We’re always encouraging people to be vocal and honest about mental health issues and Meghan Markle did exactly this. She spoke up as a new mother and as a human to tell us all that she is not okay, and yet, instead of seeing a decrease in the negativity hurled towards her, it was ramped up threefold with people accusing her of being a “good actress” and “throwing herself a pity party.”
6) Meghan Markle is Archie’s Mum
Unless some awesome new law is enforced where mean articles can be forever deleted from the internet, unfortunately, all the cruel and ridiculous things that have already been written about Meghan Markle in the short time that she has been a member of the Royal Family will be available for Archie to see when he’s old enough to read. Harry and William went through it with their own mother and have been open about how damaging it was. No child deserves that. Can’t we at least learn from previous mistakes?

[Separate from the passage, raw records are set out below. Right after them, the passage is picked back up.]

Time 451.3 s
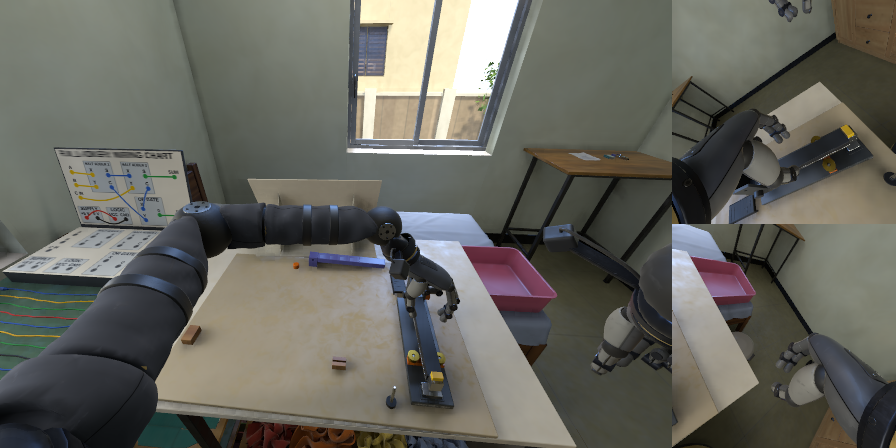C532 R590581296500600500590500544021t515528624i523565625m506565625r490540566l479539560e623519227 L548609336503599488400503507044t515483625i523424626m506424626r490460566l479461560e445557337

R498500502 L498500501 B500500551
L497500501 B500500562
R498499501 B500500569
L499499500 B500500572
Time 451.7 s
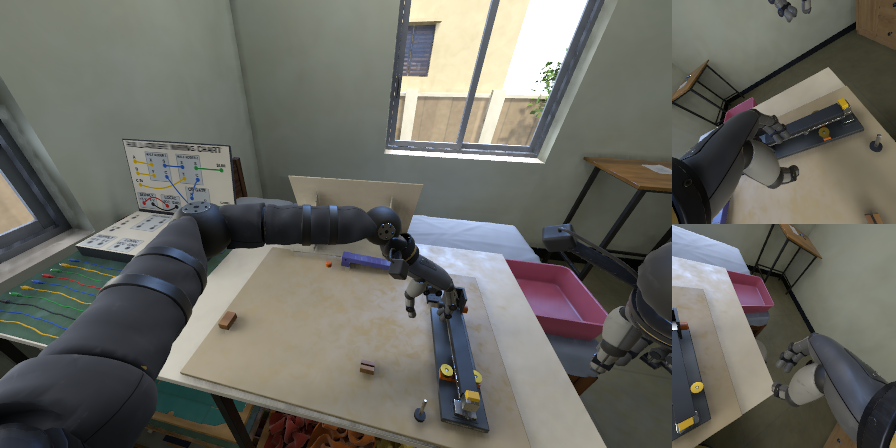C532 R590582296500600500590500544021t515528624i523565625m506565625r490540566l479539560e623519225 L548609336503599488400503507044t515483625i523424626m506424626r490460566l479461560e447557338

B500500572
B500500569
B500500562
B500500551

7) Meghan Markle is a beacon for new mums everywhere
As mentioned multiple times (it warrants several mentions), new mums have it hard, and so seeing another fellow new mother being ostracized for a minimal parenting mishap—if you can even call it that—makes us wonder how we ourselves are viewed as mothers. Are people looking at us thinking that we are holding our child incorrectly? Are they judging our parenting method? Are they telling people behind our backs that we are doing it all wrong? Are we, in fact, doing it all wrong? Are we good enough for our kids?

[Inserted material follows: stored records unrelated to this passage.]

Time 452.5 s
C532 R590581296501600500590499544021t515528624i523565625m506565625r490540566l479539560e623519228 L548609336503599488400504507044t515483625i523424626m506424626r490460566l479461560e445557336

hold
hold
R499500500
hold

If a mother like Meghan, a clearly hands-on and very loving parent who is financially able to have all the help she could possibly need, still can’t get it right according to the media, then what hope is there for the rest of us? The obvious solution would be to not give two hoots about what people think and say, but it’s hard not to care when the subject in question is the most important thing in the world to you: how good you are for your child. The new mum struggle is real.
8. Newsflash: Bullying is démodé; kindness is in, folks
Dear bullies: What has Meghan Markle ever done to you? Did she marry your Princy Wincy? Face it: Harry loves her, and even the queen said that she is “particularly proud of how Meghan has so quickly become one of the family.” Why are you hell-bent on finding the hidden negative meaning behind it all? Let it go, already!

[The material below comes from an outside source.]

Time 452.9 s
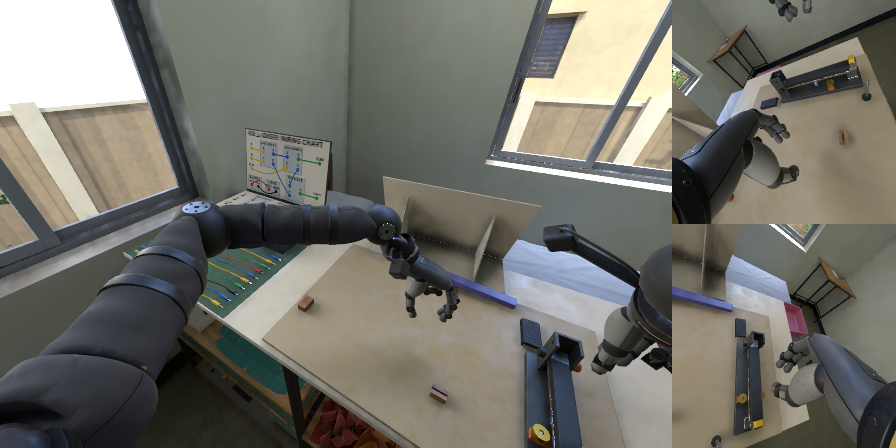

The year is 2020, people. Bullying is supposed to be over, but no matter what the Sussexes seem to do, people have something deleterious to say about them. For instance, most of us love vouching for our friends and loved ones and plugging them when the opportunity arises, but why was it so wrong for Harry to do so at The Lion King premiere? Well, we know why. “Harry Cutely Asks Disney Exec to Fulfil Meghan’s Dream of Voicing Character,” doesn’t sell as well as “UK Prince Desperately and Embarrassingly Begs for Job for Wife”.
Looks like the tabloids and trolls aren’t going to stop this hideousness anytime soon, so what we can do in the meantime when stumbling upon these headlines is change them to sound kinder and more humane.
Instead of “Meghan, Stripped of Title, Haphazardly Carries Her Child on Dog Walk,” we’ll go with “New Mother Meghan Markle Looks Stunning, Free, and Happy on a Winter’s Walk with her Baby and Dogs,” because, after all, we are human, kind is the new cool, and with the myriad of problems we have to face on the regs, us ladies need to stick together.